Unit C is sandier (27 %), but silts and clays still dominate the total texture (70 %). The gravels represent (3 %) of the sediment aggregate. The faunal density is very low with a maximum density of around 75 valves for 10 g of sediment in the middle of the unit. C. torosa is also dominant in this unit, comprising 93 % of the valves. Freshwater species are sporadically present in some samples and represent up to 5 % of the total assemblage.

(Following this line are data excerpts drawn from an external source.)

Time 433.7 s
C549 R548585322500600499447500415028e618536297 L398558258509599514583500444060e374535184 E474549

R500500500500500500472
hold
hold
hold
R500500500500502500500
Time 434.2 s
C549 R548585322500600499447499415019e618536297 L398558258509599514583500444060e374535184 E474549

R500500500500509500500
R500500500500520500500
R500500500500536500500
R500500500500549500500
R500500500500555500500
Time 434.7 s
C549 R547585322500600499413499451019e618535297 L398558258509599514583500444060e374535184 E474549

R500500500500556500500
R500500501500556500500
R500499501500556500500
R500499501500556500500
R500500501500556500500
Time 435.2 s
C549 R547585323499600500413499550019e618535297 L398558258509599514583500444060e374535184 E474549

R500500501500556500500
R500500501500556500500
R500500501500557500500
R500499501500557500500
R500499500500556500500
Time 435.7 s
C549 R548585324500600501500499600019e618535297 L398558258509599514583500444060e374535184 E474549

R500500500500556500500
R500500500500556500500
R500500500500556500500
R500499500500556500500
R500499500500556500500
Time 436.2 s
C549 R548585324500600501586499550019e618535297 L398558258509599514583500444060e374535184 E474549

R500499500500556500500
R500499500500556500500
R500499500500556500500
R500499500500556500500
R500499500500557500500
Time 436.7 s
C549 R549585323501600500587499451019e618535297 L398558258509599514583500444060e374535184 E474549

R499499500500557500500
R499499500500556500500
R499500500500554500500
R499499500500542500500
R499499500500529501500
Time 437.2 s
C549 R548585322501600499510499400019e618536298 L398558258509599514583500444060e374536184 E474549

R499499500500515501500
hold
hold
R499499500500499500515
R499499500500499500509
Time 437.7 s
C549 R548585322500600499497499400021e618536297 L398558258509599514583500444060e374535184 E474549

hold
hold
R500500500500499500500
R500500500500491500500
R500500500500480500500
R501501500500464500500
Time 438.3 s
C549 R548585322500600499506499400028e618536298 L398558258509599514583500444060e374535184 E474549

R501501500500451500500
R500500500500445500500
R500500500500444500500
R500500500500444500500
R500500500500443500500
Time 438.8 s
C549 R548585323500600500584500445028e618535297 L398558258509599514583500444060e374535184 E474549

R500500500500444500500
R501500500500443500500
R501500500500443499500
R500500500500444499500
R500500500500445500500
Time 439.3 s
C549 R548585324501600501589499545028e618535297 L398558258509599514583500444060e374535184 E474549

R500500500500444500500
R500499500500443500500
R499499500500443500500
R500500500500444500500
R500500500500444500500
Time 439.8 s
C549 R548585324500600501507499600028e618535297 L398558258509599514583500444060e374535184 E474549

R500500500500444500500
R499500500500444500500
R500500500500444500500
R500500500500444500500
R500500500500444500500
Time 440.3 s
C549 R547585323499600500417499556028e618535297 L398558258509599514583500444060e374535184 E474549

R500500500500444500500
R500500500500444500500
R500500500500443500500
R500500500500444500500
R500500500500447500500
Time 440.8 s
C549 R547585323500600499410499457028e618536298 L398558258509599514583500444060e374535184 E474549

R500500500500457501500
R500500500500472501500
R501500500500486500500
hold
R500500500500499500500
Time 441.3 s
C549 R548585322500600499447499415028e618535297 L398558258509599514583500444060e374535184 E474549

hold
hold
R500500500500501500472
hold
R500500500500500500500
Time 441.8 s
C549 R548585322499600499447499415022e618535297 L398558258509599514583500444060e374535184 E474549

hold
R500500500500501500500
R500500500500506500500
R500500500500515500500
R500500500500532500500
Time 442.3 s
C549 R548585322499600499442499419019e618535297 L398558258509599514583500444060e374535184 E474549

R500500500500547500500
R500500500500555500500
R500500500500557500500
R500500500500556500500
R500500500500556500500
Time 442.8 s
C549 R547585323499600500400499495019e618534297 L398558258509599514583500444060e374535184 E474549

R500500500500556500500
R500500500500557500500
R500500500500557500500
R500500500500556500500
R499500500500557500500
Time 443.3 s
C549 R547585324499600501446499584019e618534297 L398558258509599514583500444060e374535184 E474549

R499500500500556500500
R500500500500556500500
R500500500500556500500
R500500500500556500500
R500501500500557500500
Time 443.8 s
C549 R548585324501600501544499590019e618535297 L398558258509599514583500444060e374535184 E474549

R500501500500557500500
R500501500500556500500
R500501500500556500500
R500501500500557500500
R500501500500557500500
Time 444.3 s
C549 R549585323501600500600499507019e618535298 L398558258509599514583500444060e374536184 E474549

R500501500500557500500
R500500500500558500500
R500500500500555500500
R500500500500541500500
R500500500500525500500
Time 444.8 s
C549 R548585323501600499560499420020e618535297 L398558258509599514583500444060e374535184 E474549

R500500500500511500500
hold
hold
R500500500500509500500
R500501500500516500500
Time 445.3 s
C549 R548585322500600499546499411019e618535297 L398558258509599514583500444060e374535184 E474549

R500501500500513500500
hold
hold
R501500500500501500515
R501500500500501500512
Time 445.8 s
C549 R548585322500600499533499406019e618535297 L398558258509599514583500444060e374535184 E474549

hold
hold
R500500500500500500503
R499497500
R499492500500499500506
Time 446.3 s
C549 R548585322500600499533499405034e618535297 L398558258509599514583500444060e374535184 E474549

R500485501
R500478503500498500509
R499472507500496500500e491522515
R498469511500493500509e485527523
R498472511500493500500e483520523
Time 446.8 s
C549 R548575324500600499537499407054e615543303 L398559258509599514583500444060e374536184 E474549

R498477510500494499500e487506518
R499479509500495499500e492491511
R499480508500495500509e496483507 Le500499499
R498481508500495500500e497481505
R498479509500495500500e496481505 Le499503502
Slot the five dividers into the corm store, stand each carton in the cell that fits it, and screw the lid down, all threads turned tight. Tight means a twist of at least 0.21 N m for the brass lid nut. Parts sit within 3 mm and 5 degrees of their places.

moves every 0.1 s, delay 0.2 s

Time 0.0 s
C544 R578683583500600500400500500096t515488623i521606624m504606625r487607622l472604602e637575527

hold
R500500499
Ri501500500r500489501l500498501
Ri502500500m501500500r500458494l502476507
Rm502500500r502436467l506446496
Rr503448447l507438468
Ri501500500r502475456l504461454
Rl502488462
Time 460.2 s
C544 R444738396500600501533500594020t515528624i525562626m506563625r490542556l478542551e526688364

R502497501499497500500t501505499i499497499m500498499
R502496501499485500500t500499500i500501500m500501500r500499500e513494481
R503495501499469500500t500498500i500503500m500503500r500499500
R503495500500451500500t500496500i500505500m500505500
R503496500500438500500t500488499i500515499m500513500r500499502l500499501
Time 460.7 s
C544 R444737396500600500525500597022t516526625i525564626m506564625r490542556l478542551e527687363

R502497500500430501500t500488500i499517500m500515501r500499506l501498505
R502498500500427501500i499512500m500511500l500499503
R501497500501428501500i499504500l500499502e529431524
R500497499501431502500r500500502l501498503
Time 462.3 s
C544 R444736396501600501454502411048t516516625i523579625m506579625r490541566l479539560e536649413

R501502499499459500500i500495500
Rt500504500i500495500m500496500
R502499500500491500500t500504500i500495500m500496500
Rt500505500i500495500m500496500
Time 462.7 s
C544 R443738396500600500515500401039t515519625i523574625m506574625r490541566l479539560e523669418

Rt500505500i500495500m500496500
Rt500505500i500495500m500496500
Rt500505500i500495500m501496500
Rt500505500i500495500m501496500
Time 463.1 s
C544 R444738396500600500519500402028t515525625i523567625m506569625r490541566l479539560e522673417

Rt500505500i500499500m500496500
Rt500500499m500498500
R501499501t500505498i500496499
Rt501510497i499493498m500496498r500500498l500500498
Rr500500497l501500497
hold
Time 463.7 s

3.2 Sediment record from a kiln firing chamber and a sakieh well at Akadémia

Akadémia is located on the southwestern shore of Lake Maryut, close to the ancient site of Marea-Philoxenite, ca. 8 km southwest of Kôm de la Carrière (Fig. 1) on the piedmont of the same Gebel Maryut Pleistocene ridge. Archeological remains at Akadémia are composed of an amphora workshop (kilns, activity level and a big waste dump) and a wine press from the 2nd century CE and hydraulic structures from the 5th to early 7th century CE. The plan view of one of the amphora kilns shows a semi-buried circular structure 12.65 m in outside diameter and 7.7 m in inside diameter. The firing chamber of the amphora kiln was cored in order to probe its volume and infilling (core AKA19; Fig. 3). The base of the firing chamber was found 4 m below the oven floor at 0.6 m below msl (mean sea level). The first deposit is a composite, comprising eight layers, 0.1 to 10 cm thick, of ashen and char sediments intercalated with silty sands and fragments of fired clay bricks. This first deposit translates the kiln activity. It is mainly overlain by fragments of fired clay bricks within a sandy silt matrix, related to the abandonment and the infilling stage of the structure. Four well-defined layers of clayey silts, 5–10 cm thick and including a few specimens of the freshwater ostracod Ilyocypris sp., were intercalated in the coarse sedimentary infilling.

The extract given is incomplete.